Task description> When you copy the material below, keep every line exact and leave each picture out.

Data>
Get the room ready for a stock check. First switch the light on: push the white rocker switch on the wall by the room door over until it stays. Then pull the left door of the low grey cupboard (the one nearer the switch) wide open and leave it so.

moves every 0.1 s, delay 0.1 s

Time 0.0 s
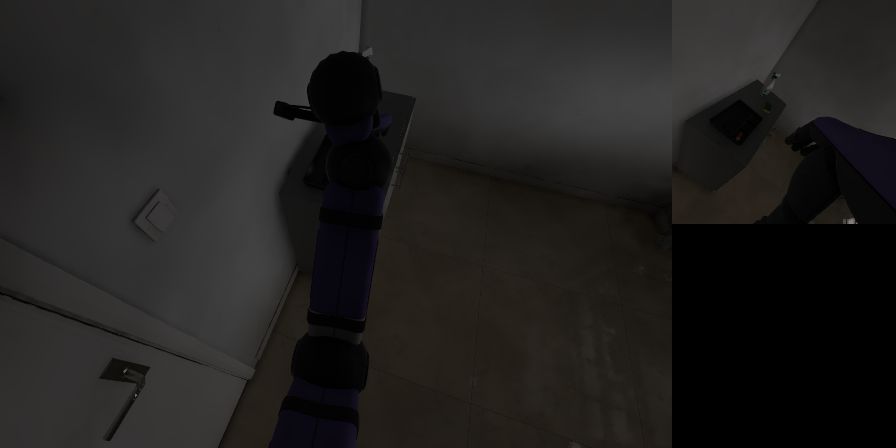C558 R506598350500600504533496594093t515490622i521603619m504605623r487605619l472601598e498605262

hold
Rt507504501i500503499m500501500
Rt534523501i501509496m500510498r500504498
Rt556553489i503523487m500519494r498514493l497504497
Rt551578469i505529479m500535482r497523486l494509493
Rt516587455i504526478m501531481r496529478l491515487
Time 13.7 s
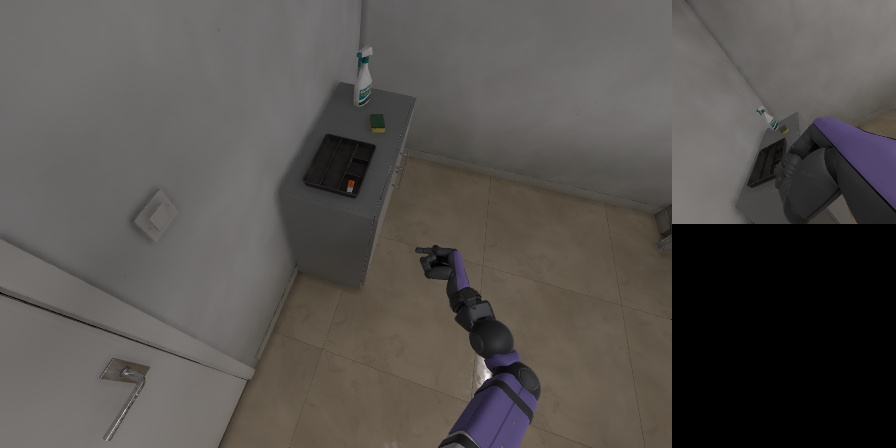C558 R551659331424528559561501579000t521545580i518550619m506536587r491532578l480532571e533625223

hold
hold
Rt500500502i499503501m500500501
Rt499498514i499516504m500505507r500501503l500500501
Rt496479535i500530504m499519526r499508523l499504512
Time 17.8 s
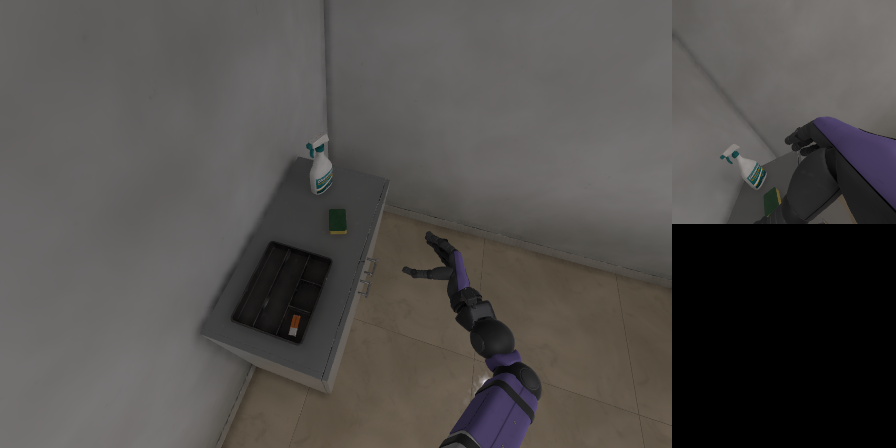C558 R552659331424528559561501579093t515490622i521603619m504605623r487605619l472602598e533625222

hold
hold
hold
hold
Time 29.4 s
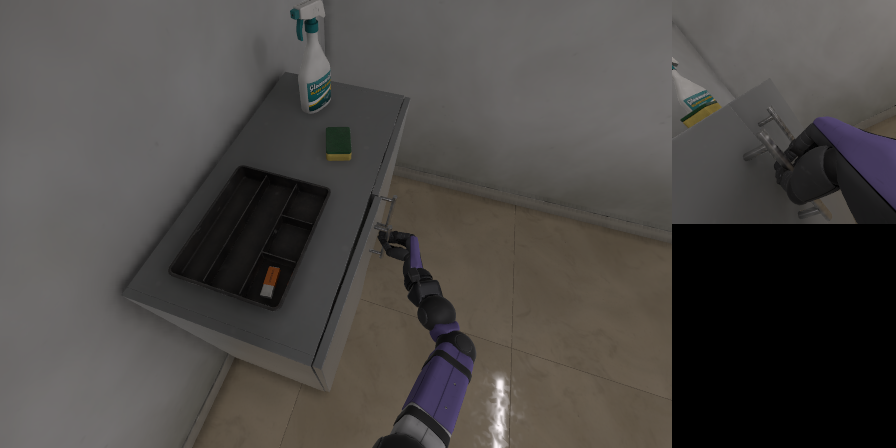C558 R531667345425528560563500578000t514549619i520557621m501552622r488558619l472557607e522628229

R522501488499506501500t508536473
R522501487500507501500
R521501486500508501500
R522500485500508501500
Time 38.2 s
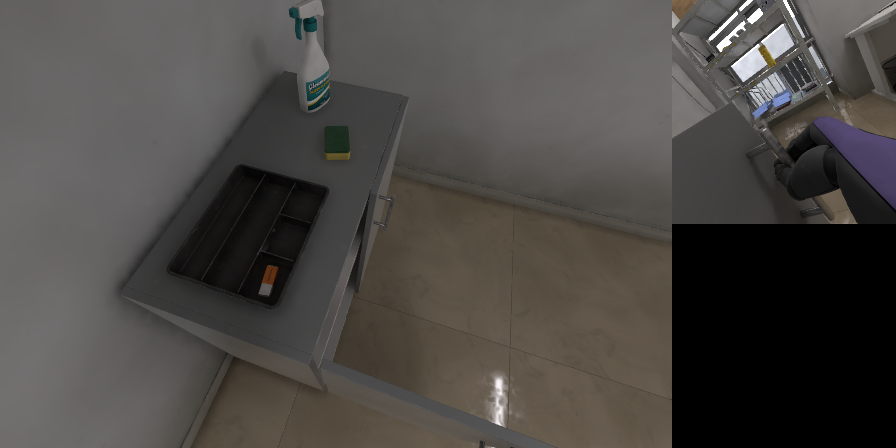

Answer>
Get the room ready for a stock check. First switch the light on: push the white rocker switch on the wall by the room door over until it stays. Then pull the left door of the low grey cupboard (the one nearer the switch) wide open and leave it so.

moves every 0.1 s, delay 0.1 s

Time 0.0 s
C558 R506598350500600504533496594093t515490622i521603619m504605623r487605619l472601598e498605262

hold
Rt507504501i500503499m500501500
Rt534523501i501509496m500510498r500504498
Rt556553489i503523487m500519494r498514493l497504497
Rt551578469i505529479m500535482r497523486l494509493
Rt516587455i504526478m501531481r496529478l491515487
Time 13.7 s
C558 R551659331424528559561501579000t521545580i518550619m506536587r491532578l480532571e533625223

hold
hold
Rt500500502i499503501m500500501
Rt499498514i499516504m500505507r500501503l500500501
Rt496479535i500530504m499519526r499508523l499504512
Time 17.8 s
C558 R552659331424528559561501579093t515490622i521603619m504605623r487605619l472602598e533625222

hold
hold
hold
hold
Time 29.4 s
C558 R531667345425528560563500578000t514549619i520557621m501552622r488558619l472557607e522628229

R522501488499506501500t508536473
R522501487500507501500
R521501486500508501500
R522500485500508501500
Time 38.2 s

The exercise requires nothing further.